La economía argentina enfrenta un momento bisagra en los primeros meses de 2026. Después de un año marcado por logros notables en materia de desinflación pero también por señales de alerta en el frente cambiario, el gobierno de Javier Milei se encuentra ante un doble desafío que definirá la viabilidad de su programa económico: consolidar la baja de la inflación y, simultáneamente, acumular las reservas necesarias para garantizar el pago de deuda.
El economista Miguel Kiguel analizó la situación actual y trazó el panorama de cara lo que vendrá.
En diálogo con Ahora Play, el especialista explicó que “la inflación en la Argentina desde que asumió Milei nos dio sorpresas, la primera de ellas cuando bajó de niveles del 25% al 2 y pico por ciento, y eso fue bastante único”.
El director de Econviews destacó que quienes estudian el fenómeno inflacionario durante años suelen hablar de la inercia inflacionaria, que tiende a mantenerse en el tiempo por distintas razones. “Es difícil sincronizar una desinflación tan rápido, pero la verdad que acá el programa fue muy exitoso y va a dar mucho margen para estudiar”, reconoció.
Sin embargo, esa extraordinaria caída inicial encontró un piso. Según Kiguel, una vez que la inflación llegó a un límite inferior, “la desinflación empieza a andar más rápido o se revierte un poquito como estamos viendo ahora”. El economista fue enfático al aclarar que esto no significa el fin del proceso desinflacionario, sino una dificultad característica de todo programa de estabilización.

El tipo de cambio: de ancla a fuente de incertidumbre
Uno de los factores clave que permitió la rápida desinflación inicial fue el anclaje del tipo de cambio oficial. Esta variable se mantuvo relativamente estable y sirvió para formar expectativas de los agentes económicos. Pero ese éxito tuvo un costo: la falta de acumulación de reservas.
Cuando el gobierno decidió modificar la estrategia y pasar a un esquema de bandas cambiarias, el contexto político jugó en contra. La incertidumbre por las legislativas después de la contundente derrota oficialista en la provincia de Buenos Aires generó volatilidad. El tipo de cambio reaccionó, y con ello perdió su función de ancla.
“Lo que estamos viendo ahora, con un rezago, son los efectos de la depreciación, con un nuevo ajuste de precios”, explicó Kiguel, quien además señaló que persisten dudas sobre si el tipo de cambio podrá volver a funcionar como ancla o si hará falta una nueva estrategia de estabilización.

Fuente: Presidencia
Sobre las perspectivas inmediatas, Kiguel elige la prudencia: “Mi impresión es que se va a mantener arriba del 2% los próximos meses pero el proceso de desinflación sigue”.
Sobre las declaraciones del presidente Milei, quien anticipó que la inflación comenzará con cero en agosto, Kiguel entiende la lógica política: “El Gobierno siempre tiene que generar expectativas positivas, tiene la obligación de hacerle creer a la gente que la inflación va a bajar. El error es mencionar fechas”.
Para el cierre de 2026, Kiguel proyecta una inflación anual entre 22% y 24%, apuntando a que “la aceleración que estamos viendo debería revertirse en algún momento” y subrayando que los efectos de las medidas que viene tomando el gobierno no son inmediatos ni lineales.

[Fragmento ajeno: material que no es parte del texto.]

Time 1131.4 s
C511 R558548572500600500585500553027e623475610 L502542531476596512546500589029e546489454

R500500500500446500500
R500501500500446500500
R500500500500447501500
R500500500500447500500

En cuanto al tipo de cambio, el economista se mostró relativamente optimista. “Tampoco vemos razones para que el dólar se escape demasiado, yo no sé si el techo actual de la banda es el número correcto, pero estoy seguro que no es 15% arriba”, afirmó. En su visión, no hace falta otro salto cambiario fuerte y la situación “se puede ir manejando despacio”.
El doble desafío de 2026
Consultado sobre las prioridades para los próximos meses, Kiguel fue claro: “Yo creo que hoy hay dos prioridades: una es que baje el riesgo país, y para eso hacen falta reservas, porque hoy Argentina tiene deuda en dólares, muchos vencimientos que afrontar, y si bien los privados tenemos muchos dólares, el Central no los tiene”.

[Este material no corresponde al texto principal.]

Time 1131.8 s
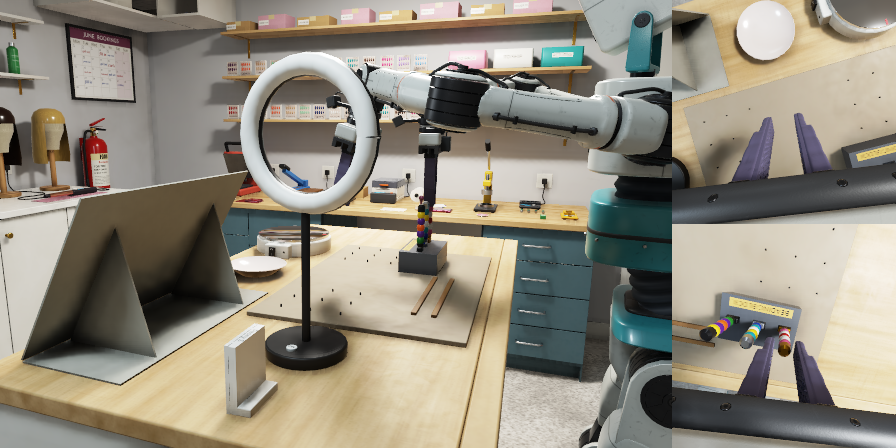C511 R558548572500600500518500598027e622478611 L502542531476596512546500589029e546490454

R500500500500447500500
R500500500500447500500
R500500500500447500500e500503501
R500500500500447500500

En esa línea, el economista advirtió sobre el riesgo reputacional de estar buscando financiamiento días antes de cada vencimiento: “No podemos estar tres días antes viendo de dónde viene la plata. Sabemos que van a pagar, pero no sabemos de dónde van a venir los dólares. Y ese no es un mecanismo que un país que trata de dar previsibilidad tiene que tener”.
El segundo desafío, indicó, es lograr que la recuperación económica, aunque incipiente y con estancamiento en la segunda parte de 2025, sea más pareja. “Que no sea solo energía, agro y minería, sino que llegue al consumo masivo. Y ahí la verdad es que viene muy flojo”, advirtió Kiguel.